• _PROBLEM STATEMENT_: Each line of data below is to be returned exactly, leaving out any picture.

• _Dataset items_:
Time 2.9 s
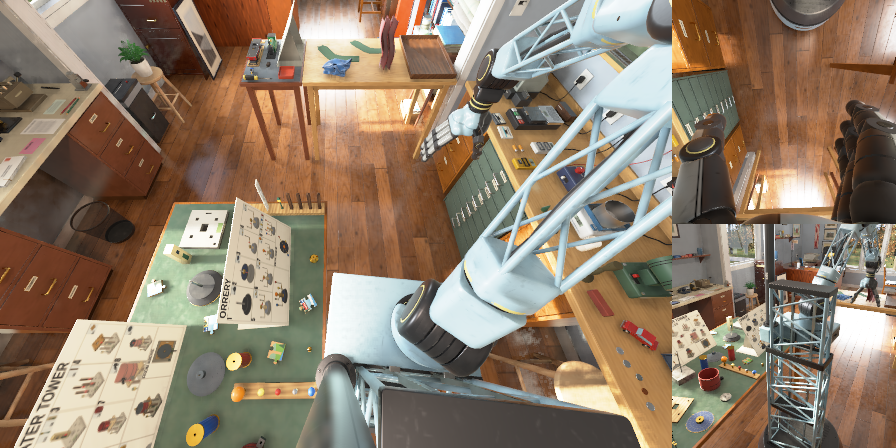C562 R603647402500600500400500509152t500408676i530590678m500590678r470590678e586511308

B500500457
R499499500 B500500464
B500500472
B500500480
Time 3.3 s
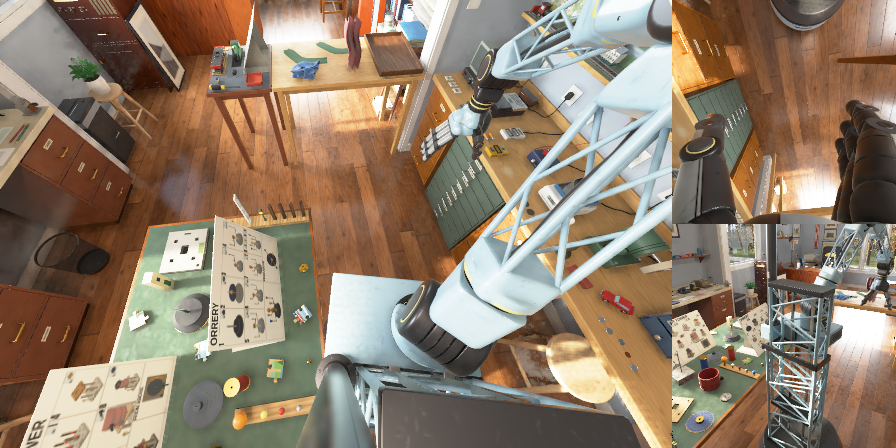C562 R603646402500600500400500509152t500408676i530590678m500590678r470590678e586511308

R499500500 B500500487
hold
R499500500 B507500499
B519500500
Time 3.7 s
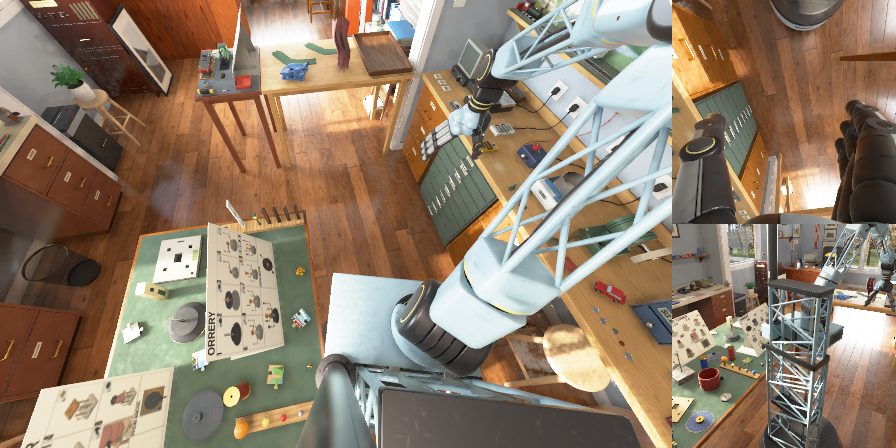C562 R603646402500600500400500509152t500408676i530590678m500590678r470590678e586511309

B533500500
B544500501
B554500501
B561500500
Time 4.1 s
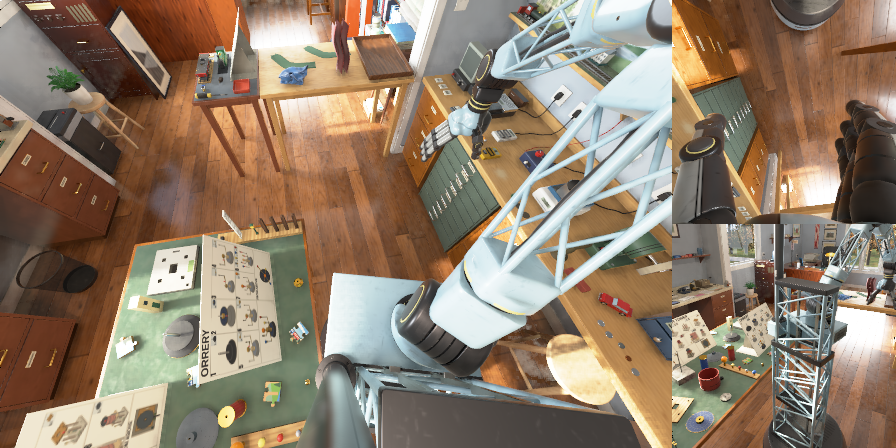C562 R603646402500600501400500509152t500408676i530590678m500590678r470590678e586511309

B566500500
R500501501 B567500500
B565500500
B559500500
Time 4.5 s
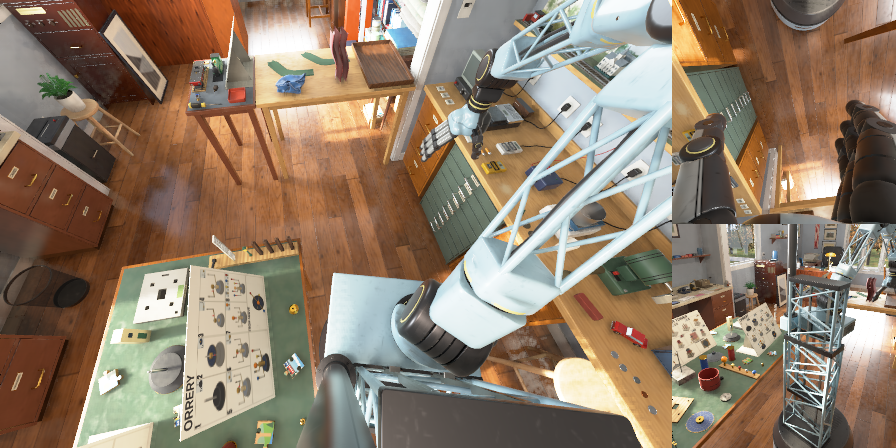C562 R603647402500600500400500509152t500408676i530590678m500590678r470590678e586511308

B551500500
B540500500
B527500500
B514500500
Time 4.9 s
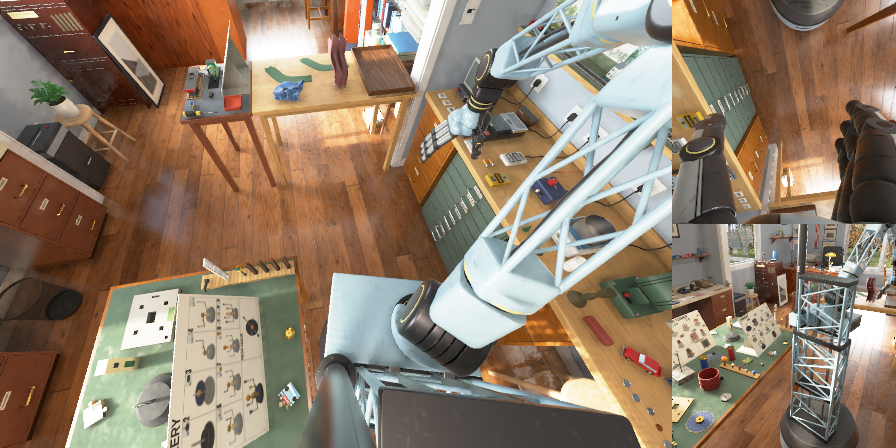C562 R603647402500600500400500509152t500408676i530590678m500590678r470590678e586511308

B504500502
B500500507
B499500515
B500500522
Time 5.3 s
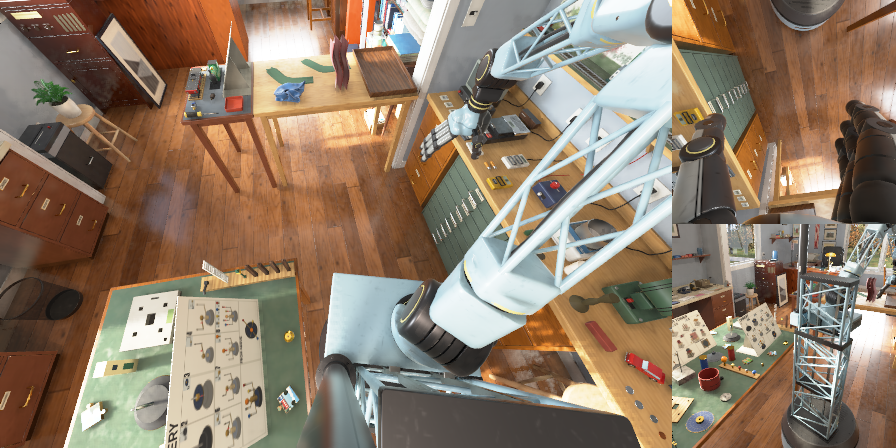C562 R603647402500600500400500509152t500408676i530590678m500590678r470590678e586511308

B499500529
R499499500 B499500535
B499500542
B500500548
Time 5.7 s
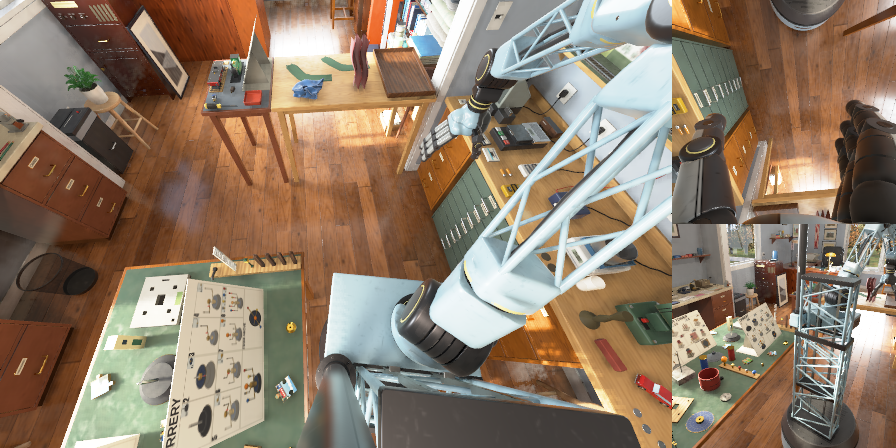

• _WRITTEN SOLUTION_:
Time 2.9 s
C562 R603647402500600500400500509152t500408676i530590678m500590678r470590678e586511308

B500500457
R499499500 B500500464
B500500472
B500500480
Time 3.3 s
C562 R603646402500600500400500509152t500408676i530590678m500590678r470590678e586511308

R499500500 B500500487
hold
R499500500 B507500499
B519500500
Time 3.7 s
C562 R603646402500600500400500509152t500408676i530590678m500590678r470590678e586511309

B533500500
B544500501
B554500501
B561500500
Time 4.1 s
C562 R603646402500600501400500509152t500408676i530590678m500590678r470590678e586511309

B566500500
R500501501 B567500500
B565500500
B559500500
Time 4.5 s
C562 R603647402500600500400500509152t500408676i530590678m500590678r470590678e586511308

B551500500
B540500500
B527500500
B514500500
Time 4.9 s
C562 R603647402500600500400500509152t500408676i530590678m500590678r470590678e586511308

B504500502
B500500507
B499500515
B500500522
Time 5.3 s
C562 R603647402500600500400500509152t500408676i530590678m500590678r470590678e586511308

B499500529
R499499500 B499500535
B499500542
B500500548
Time 5.7 s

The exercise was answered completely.